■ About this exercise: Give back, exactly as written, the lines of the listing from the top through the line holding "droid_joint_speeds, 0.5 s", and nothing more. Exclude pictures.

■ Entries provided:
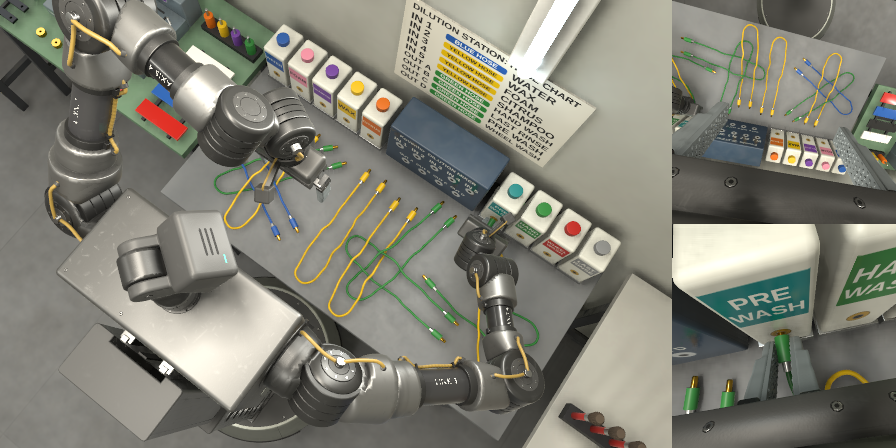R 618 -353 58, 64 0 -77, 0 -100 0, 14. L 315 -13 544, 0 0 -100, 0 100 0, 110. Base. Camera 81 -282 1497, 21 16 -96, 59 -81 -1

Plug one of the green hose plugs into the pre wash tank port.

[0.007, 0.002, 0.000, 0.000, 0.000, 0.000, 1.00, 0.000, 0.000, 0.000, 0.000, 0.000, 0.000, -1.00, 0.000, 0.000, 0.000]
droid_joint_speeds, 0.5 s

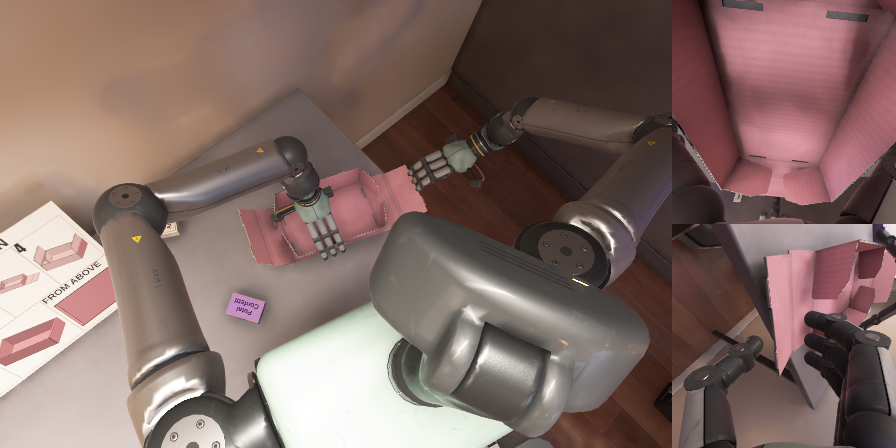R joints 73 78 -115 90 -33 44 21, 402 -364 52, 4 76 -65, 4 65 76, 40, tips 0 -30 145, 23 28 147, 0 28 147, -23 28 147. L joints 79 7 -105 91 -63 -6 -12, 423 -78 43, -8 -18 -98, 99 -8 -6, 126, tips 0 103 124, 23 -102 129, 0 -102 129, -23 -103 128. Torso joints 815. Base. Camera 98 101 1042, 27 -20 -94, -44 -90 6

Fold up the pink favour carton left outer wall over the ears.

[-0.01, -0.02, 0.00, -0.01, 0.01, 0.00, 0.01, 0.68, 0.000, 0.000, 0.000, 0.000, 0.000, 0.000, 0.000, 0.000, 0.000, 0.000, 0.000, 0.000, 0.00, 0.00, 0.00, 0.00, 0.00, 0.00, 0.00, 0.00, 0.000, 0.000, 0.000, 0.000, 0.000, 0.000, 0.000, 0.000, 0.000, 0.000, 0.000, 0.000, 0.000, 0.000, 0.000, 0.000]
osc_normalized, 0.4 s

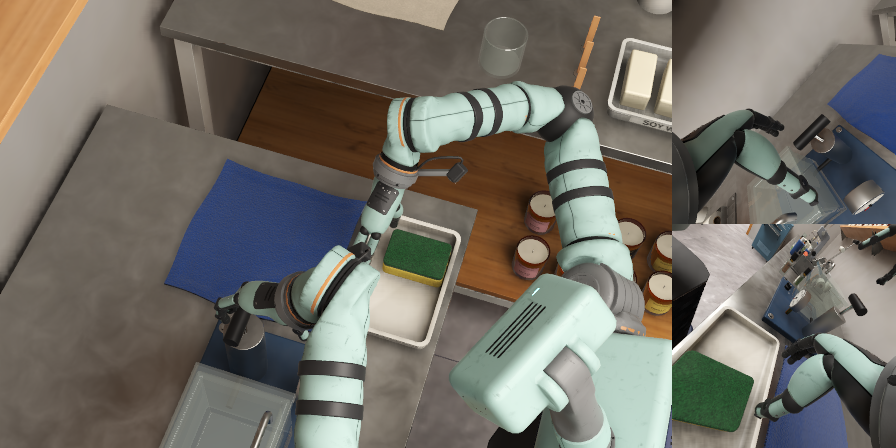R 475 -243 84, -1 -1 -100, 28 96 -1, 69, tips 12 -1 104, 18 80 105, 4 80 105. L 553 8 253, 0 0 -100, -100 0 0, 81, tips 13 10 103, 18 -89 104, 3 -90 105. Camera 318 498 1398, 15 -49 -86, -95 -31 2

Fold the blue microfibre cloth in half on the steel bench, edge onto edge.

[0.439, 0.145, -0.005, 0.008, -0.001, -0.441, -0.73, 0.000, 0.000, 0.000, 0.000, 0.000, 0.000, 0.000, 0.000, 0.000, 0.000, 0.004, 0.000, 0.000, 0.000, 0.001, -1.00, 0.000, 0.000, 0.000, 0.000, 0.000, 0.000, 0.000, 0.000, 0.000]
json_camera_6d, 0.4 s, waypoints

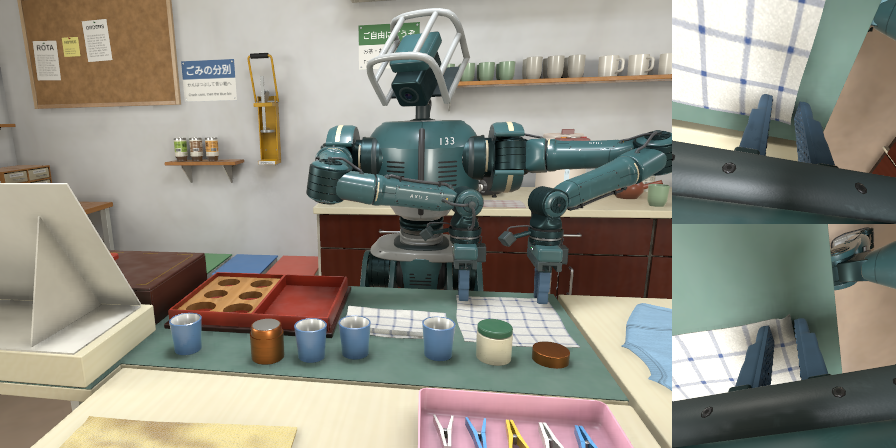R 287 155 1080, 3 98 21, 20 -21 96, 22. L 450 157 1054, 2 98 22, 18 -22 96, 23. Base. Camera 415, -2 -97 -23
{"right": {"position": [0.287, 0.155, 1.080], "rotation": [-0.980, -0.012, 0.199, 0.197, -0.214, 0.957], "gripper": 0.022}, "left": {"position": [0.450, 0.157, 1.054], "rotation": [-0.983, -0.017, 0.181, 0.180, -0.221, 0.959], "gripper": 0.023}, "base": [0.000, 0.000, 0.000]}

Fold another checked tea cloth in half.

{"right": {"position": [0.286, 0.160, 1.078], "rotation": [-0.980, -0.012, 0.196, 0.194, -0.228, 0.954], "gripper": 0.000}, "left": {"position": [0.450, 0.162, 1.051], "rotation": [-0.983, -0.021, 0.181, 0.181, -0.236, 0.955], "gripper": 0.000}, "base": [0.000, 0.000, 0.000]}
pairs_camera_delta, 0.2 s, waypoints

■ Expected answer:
R 618 -353 58, 64 0 -77, 0 -100 0, 14. L 315 -13 544, 0 0 -100, 0 100 0, 110. Base. Camera 81 -282 1497, 21 16 -96, 59 -81 -1

Plug one of the green hose plugs into the pre wash tank port.

[0.007, 0.002, 0.000, 0.000, 0.000, 0.000, 1.00, 0.000, 0.000, 0.000, 0.000, 0.000, 0.000, -1.00, 0.000, 0.000, 0.000]
droid_joint_speeds, 0.5 s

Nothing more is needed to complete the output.